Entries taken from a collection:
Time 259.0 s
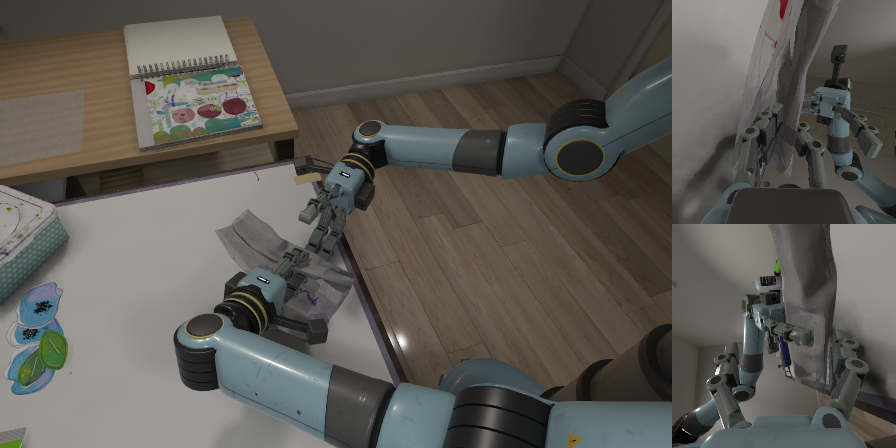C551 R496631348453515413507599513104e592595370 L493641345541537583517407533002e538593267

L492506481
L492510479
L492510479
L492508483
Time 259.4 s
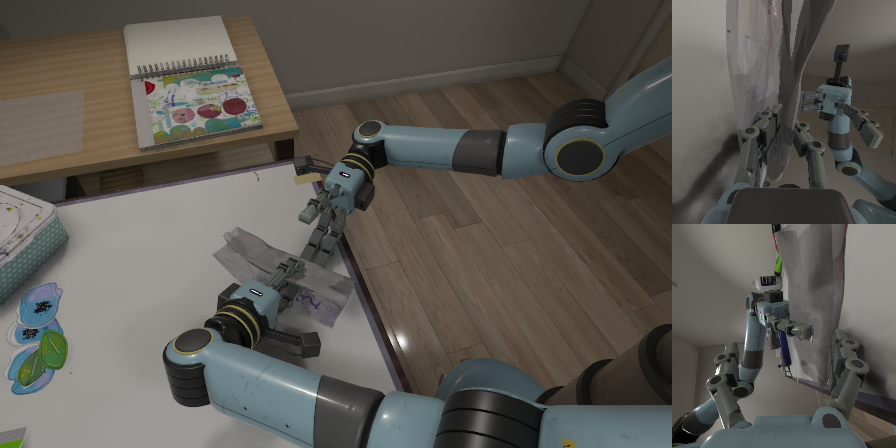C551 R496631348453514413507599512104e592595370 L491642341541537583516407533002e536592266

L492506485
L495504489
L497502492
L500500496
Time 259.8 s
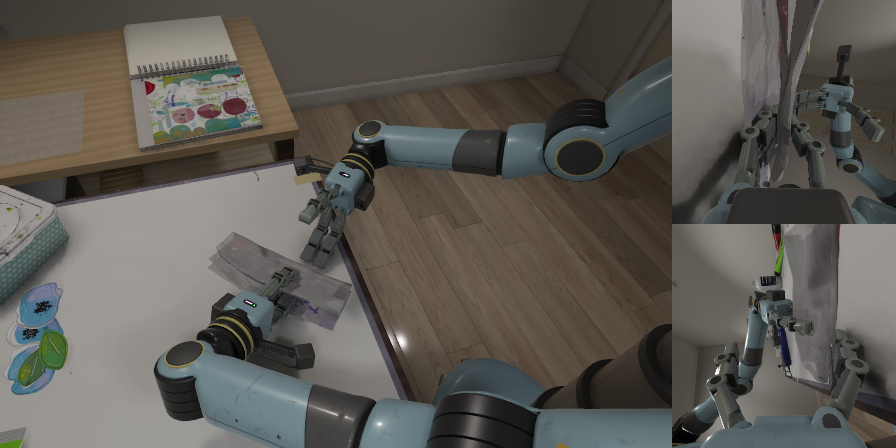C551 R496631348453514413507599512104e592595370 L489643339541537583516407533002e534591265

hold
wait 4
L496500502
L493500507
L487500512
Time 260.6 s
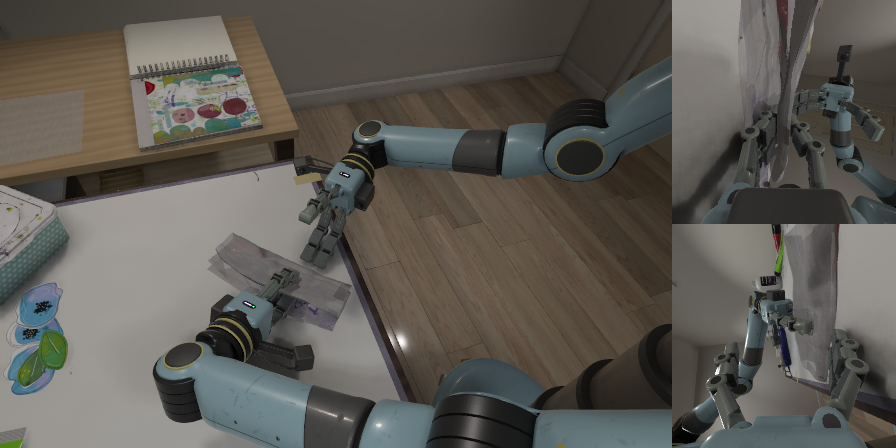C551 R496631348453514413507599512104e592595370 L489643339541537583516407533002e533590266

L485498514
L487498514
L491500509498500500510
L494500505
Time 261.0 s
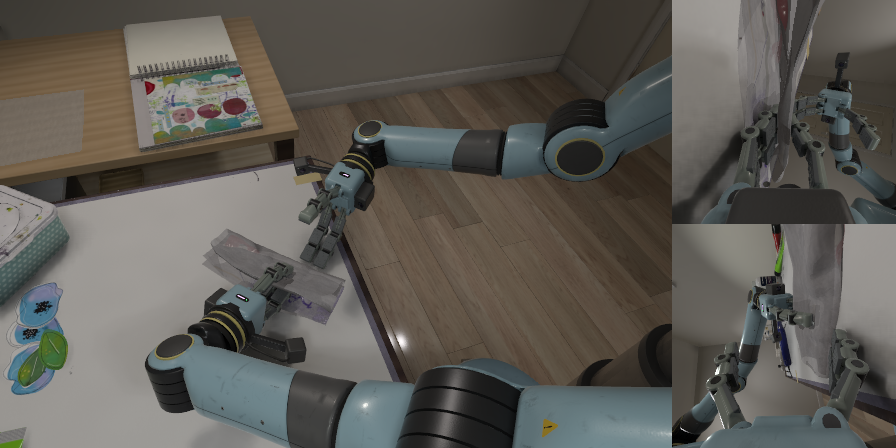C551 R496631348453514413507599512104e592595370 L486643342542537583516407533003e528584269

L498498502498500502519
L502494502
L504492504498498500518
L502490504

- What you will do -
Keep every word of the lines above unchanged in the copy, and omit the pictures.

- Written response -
Time 259.0 s
C551 R496631348453515413507599513104e592595370 L493641345541537583517407533002e538593267

L492506481
L492510479
L492510479
L492508483
Time 259.4 s
C551 R496631348453514413507599512104e592595370 L491642341541537583516407533002e536592266

L492506485
L495504489
L497502492
L500500496
Time 259.8 s
C551 R496631348453514413507599512104e592595370 L489643339541537583516407533002e534591265

hold
wait 4
L496500502
L493500507
L487500512
Time 260.6 s
C551 R496631348453514413507599512104e592595370 L489643339541537583516407533002e533590266

L485498514
L487498514
L491500509498500500510
L494500505
Time 261.0 s
C551 R496631348453514413507599512104e592595370 L486643342542537583516407533003e528584269

L498498502498500502519
L502494502
L504492504498498500518
L502490504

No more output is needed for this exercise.